Slashdot Mirror


Congress to Fight Piracy with Education Funds

Nomihn0 writes "The RIAA has announced that the House Education and Labor committee is considering an amendment, HR1689, to the Higher Education Act of 1965. The proposal would allocate federal education funds to anti-piracy measures on college campuses. Most concerning is the bill's wording. It's claimed that the proposal would 'save telecommunications bandwidth costs.' In other words, the government will fund private packet filtering and preferential bandwidth allocation. 'The Higher Education Act (HEA) generally allows schools to spend the money they receive only on certain prescribed areas such as financial aid grants and Pell loans. The new bill would allow that money to be used for more things, but does not contain a request for additional funding. Whether schools would be interested in using a limited pool of federal money to police student file-swapping remains to be seen.'"

6 of 163 comments (clear)

  1. Why not by kassemi · · Score: 3, Interesting
    use this money to start classes covering how to fight back against multi-billion dollar corporations who instead of update their business legitimately, find a way to exploit, burden and profit from our legal system and government (be it through lobbying or mass no-name lawsuits).

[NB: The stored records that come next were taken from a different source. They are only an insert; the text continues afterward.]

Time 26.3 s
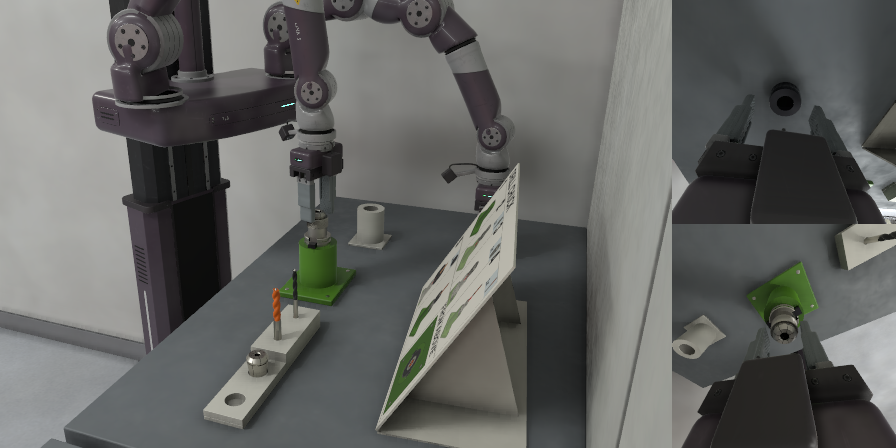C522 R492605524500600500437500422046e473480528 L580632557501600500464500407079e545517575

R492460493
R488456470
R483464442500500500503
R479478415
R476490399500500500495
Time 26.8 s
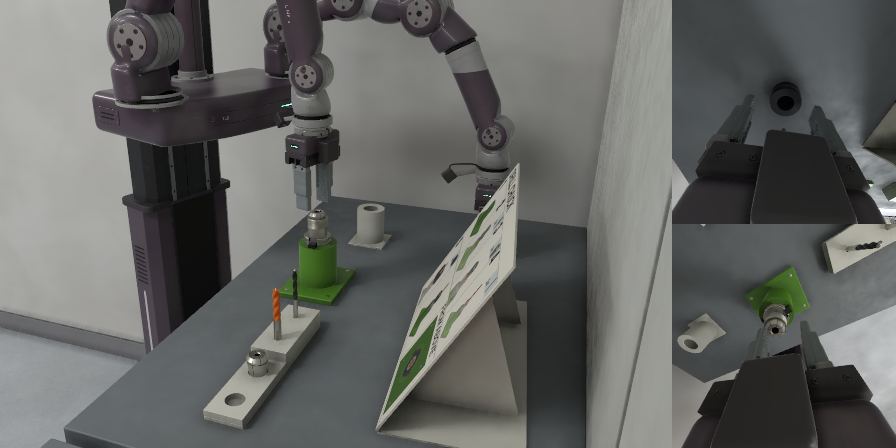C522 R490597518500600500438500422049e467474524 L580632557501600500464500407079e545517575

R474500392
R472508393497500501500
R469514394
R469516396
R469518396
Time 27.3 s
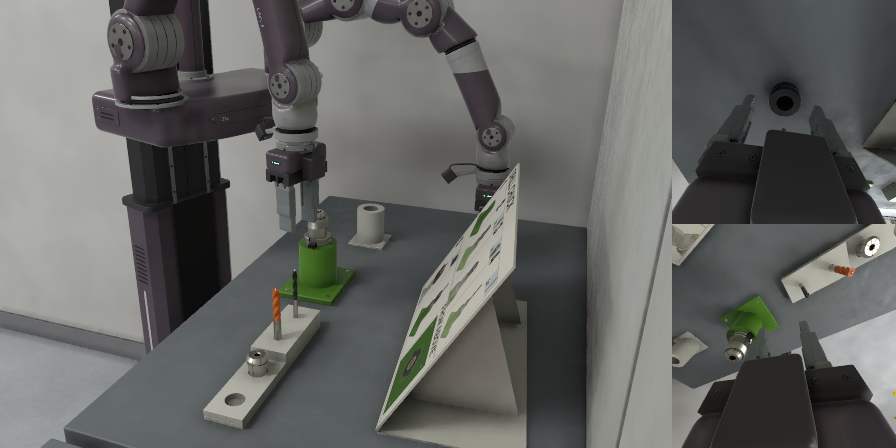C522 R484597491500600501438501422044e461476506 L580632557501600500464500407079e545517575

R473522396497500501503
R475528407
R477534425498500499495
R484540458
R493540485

    Heck, just start a class that teaches "musical awareness," where you learn more about bands who distribute their music without the aid of said corporations.

    --
    What the hell's a "gewie?"
  2. hmm by mastershake_phd · · Score: 4, Interesting

    Maybe they should take away your federal student loans if your caught downloading music, they do it if your caught with pot.

    1. Re:hmm by delirium+of+disorder · · Score: 4, Interesting

      Maybe they should take away your federal student loans if your caught downloading music, they do it if your caught with pot.

      Downloading music is perfectly legal. Perhaps you refer to downloading copyrighted music from RIAA signed bands? Why anyone would want to download music from major label musicians (much less buy that shit), is beyond me. I want to relate to an artists view of the world; I want to share their experiences and ideas through their music. Knowing that they signed to the RIAA disgusts me so much that I just can't listen to them anymore. They become corporate shills instead of real human beings.

      Why should you get kicked out of school for smoking pot? It's safer than alcohol and tobacco.

      --
      ------ Take away the right to say fuck and you take away the right to say fuck the government.
  3. Fascists by delirium+of+disorder · · Score: 4, Interesting

    When the state and the corporations work tirelessly together to control our lives, we live in a fascist society. Smart people are unable to go to college because of lack of funds, and congress wants to waist money earmarked for education doing the RIAA's bidding. If the filtering is implemented, no doubt it will block all sorts of legitimate p2p usage, create further surveillance of student usage, and be one further step in eliminating free speech on the Internet. I don't know how anyone can still buy major label music without a heavy burden of guilt weighing upon them, nor can I understand how anyone can continue to vote for the two corporate backed parties.

    --
    ------ Take away the right to say fuck and you take away the right to say fuck the government.
  4. There is a bigger problem by darjen · · Score: 3, Interesting

    I can definitely appreciate the many posts so far on this story that condem this blatant corporate/government abuse of our education system. However, it's too bad that many people don't see the root of this problem. This type of philandering has been the modus operandi of our government for years, in just about every industry. The government's interference in the technology and entertainment markets are just as heinous as paying farmers not to grow crops in order to keep prices up, or appropriating money from social security into their pet pork projects. I look forward to the day when peaceful citizens do not have their resources forcibly taken from them in order to fund completely irrelevant ventures that mostly profit the wealthy, moneyed interests of our country. Unfortunately, it is all too easy to mis-use money when it is not yours to begin with. Especially when it is almost never in line with the "public interest", whatever that means.

  5. Re:Simply limit bittorrent? by witwerg · · Score: 3, Interesting

    If bandwidth is the problem it is better to attack that problem if you can because in order to ID P2P you would need at least a Layer 7 flow analysis to be done which is high tech voodoo and relies on the traffic protocol not being encapsulated in an encrypted layer. I have seen schemes where long term and short term data transfer tallies were used on a group of MAC addresses registered to user to dynamically limit bandwidth. If done right most users are unaffected and abusers of shared bandwidth get a 56k connection.